Ya saben de mi poca pasión por el cine oriental. Casi nula. Sin embargo, siempre me he sentido atraído por La Isla, una cinta coreana, seca y concisa, a la que he valorado positivamente en todos los aspectos. Es por ello que la otra tarde, esperanzado, me entregué al visionado de otro título de su realizador, Kim Ki-duk. Se trata de Primavera, Verano, Otoño, Invierno… y Primavera. Más explícito, imposible.
La película, como bien señala su largo epígrafe, está estructurada en cuatro capítulos y un epílogo y, en ellos, se nos va narrando la relación de un maestro –un viejo y silencioso monje budista- con su alumno, quienes cohabitan en una casa de madera flotante en medio de un onírico lago, situado en el epicentro de un frondoso valle. Todo allí es como muy bonito, muy lírico, casi poético. Nada desentona e, incluso, las serpientes comparten vivienda con los humanos en total armonía. Bucólico… aunque no pastoril.
El episodio de la Primavera resulta prometedor. En él se nos presenta al citado monje como un paciente observador, controlando los movimientos de su pequeño discípulo, un niño de corta edad al que intenta educar para limarle todas las asperezas y maldades que afloran en el ser humano. Todo muy lindo, filosófico incluso, casi sin diálogos y con ciertas gotas (mínimas) de humor.
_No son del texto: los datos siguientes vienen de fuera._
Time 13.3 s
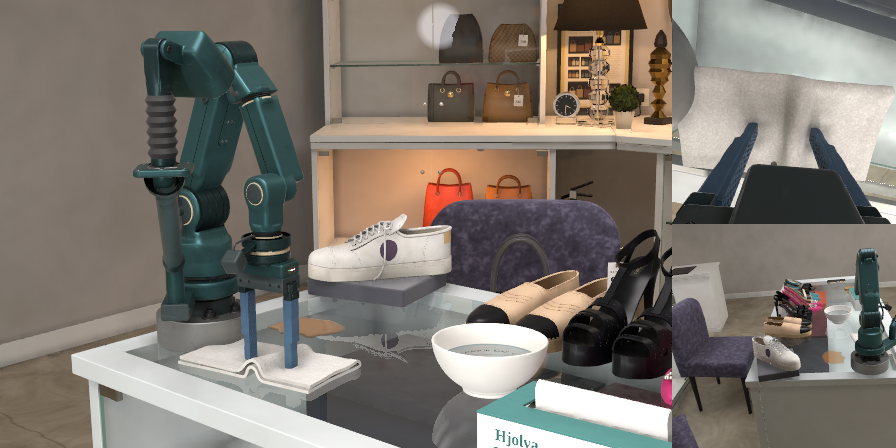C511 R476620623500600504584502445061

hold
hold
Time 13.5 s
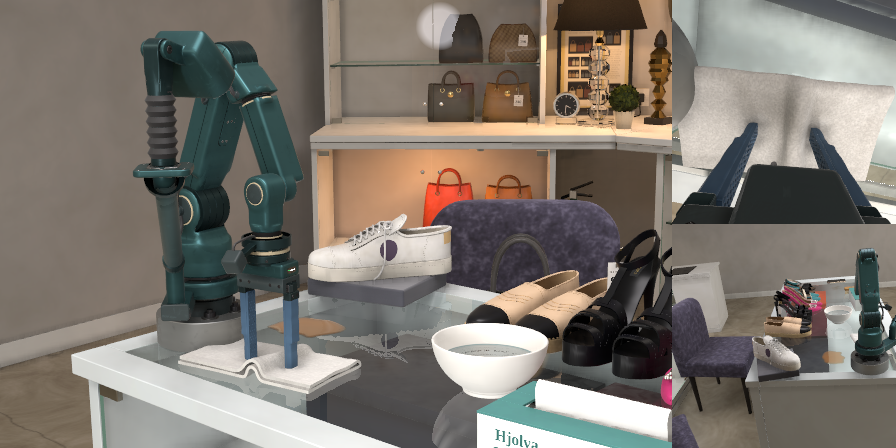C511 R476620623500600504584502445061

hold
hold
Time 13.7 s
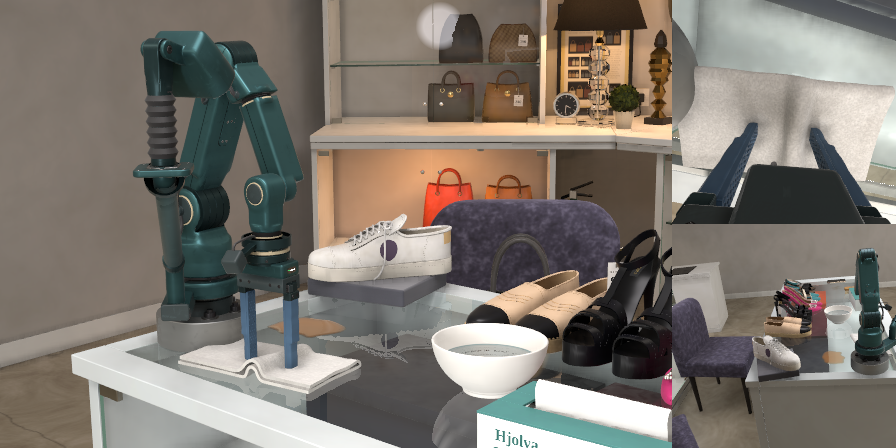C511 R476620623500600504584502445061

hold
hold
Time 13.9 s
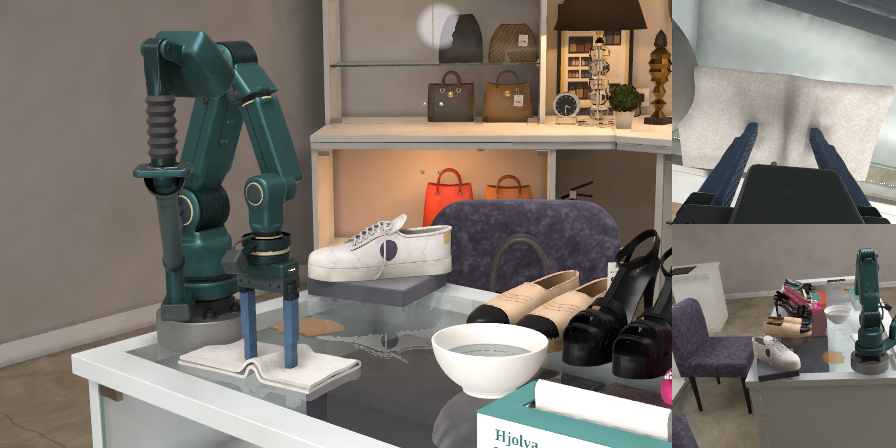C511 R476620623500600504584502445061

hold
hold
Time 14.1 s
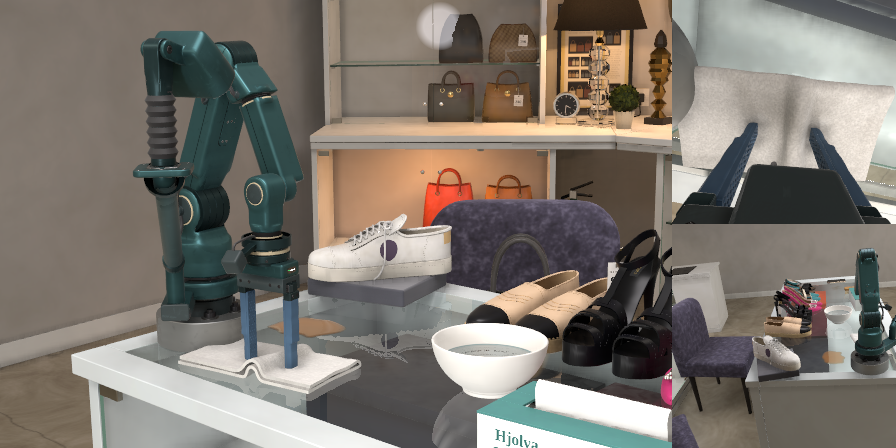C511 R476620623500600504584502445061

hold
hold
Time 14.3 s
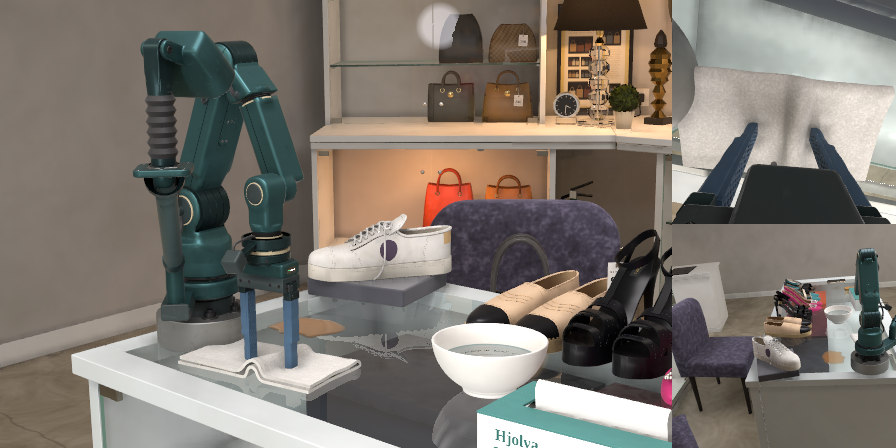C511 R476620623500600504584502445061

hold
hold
El capítulo del Verano nos muestra ya al pequeño como a un adolescente entregado al cien por cien a las artes budistas, siendo aún aleccionado en ciertas materias por el anciano monje y haciendo hincapié, al mismo tiempo, en una amorosa relación pasional del joven con una chica enfermiza, la cual se desplaza al lugar para sanar sus males físicos y espirituales. Igual que en el fragmento de la Primavera, todo sigue siendo muy lindo, filosófico, casi sin diálogos. La película aún promete, parece que va por buen camino. O, al menos, resulta curiosa. Todo es tan onírico que incluso, ese enclave en el lago, se nos antoja como magnético, hipnótico.
Pero la realidad es otra. La Primavera y el Verano son sólo un falso espejismo; un burdo engaño, de bella fotografía y fascinantes parajes, para predisponer al espectador a soportar sus dos siguientes entregas y su epílogo final. Con el Otoño, nos muestra al joven aprendiz como a un fugitivo de la justicia tras haber cometido un crimen por amor. Y Ki-duk aprovecha esa situación para huir de un argumento convencional y empezar a volcar una sarta de simbolismos budistas que despertarían a un muerto. A partir de este punto, la historia ya no se aguanta por ninguna parte (excepto por su cuidadísima estética visual). Pierde su sentido del humor y su ritmo narrativo. De manera alarmante, la película se convierte en un peñazo de muchísimo cuidado y cuesta un huevo (y parte del otro) entender lo que va ocurriendo en pantalla. Los bostezos de algunos espectadores es la garantía más fiable de su cambio de tercio.
Ya en el Invierno, desaparecido el viejo monje, asistimos a la transformación del alumno en el nuevo maestro. Los simbolismos siguen cayendo, uno detrás de otro, como en un bombardeo. Todo muy nevadito, helado, gélido. El verde paisaje se ha convertido en un inmenso manto blanco. Y el futuro monje, con la cabeza rapada, nos invitará a asistir a sus innumerables sesiones de taichi. Los bostezos ya se han transformado en sonoros ronquidos y los mínimos diálogos de los capítulos anteriores han desaparecido por completo. Harpo en la heladería, subiendo y bajando montañas nevadas, con el torso desnudo y portando grandes pesos para purgar sus pecados. El sopor más inenarrable. El tedio convertido en celuloide.
Y no les hablo del epílogo. No merece la pena perder más de hora y media en una comida de coco tan descarada como ésta. No hay cosa que más me indigne que, a toda costa, intenten venderme una forma de vida o, como en este caso, una religión en concreto. Los panfletos ideológicos a palo seco, tal cual, me la sudan. Y éste, es un señor panfleto. Váyase usted, señor Ki-duk, con su budismo a otra parte, buen hombre.